Death and Mayhem caused by Threads
CS 321 Lecture,
Dr. Lawlor, 2006/02/13
As we've seen, threads can cause weird race conditions. Sometimes race conditions affect code that's really important.
Deadlock on Mars
Processes and threads have a
"scheduling priority"--this controls the amount of time dedicated to
running the process. Linux does this with a "nice" value, where
higher nice value has lower priority (because you're being nice to the
CPU). You can run any program with a nice value using the "nice"
command, like:
nice -n 20 ./myprogram
In Linux, the "nice" value just scales the length of the process
timeslice (see linux/kernel/sched.c:task_timeslice). This is a
good thing, because it means everything on the system keeps running; the low-priority stuff just runs slower.
But Linux, like most other systems, also supports "priority classes",
where an item in the high-priority class will totally dominate the CPU,
and things in lower priority classes will only run if there's no
high-class work available. This total denial of the lower classes
can result in big problems. One of the simplest happens like this:
- Sally Schmaux, a low-priority process, grabs the disk lock and starts doing her unimportant disk stuff.

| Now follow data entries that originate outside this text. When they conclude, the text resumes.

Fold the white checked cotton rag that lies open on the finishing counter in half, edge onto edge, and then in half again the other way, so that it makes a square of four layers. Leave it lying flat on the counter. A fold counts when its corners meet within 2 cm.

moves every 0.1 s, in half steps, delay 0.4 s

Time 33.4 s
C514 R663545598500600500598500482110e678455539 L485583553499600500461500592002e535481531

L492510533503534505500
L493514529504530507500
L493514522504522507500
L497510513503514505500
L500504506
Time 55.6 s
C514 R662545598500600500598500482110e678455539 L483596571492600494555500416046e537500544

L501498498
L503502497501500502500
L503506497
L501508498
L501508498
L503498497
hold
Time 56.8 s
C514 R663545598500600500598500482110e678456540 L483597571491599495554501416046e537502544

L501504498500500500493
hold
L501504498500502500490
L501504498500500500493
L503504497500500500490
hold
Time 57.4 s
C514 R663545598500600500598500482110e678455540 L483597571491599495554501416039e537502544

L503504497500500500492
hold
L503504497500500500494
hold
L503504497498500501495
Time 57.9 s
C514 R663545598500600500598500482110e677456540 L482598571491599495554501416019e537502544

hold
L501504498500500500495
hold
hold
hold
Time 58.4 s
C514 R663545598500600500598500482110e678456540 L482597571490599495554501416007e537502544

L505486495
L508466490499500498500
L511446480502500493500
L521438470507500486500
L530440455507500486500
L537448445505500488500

- Victor Vinci, a high-priority process, wakes up and steals the CPU from Sally, since Victor has important work to do.
- Victor needs to do something on the disk, so he grabs the disk lock.
- The disk lock is held by Sally, so Victor waits--he spins for a while, but then gives up the CPU voluentarily with a call like "sleep".
- The OS will *never* choose Sally over Victor, so it will always wake Victor up again.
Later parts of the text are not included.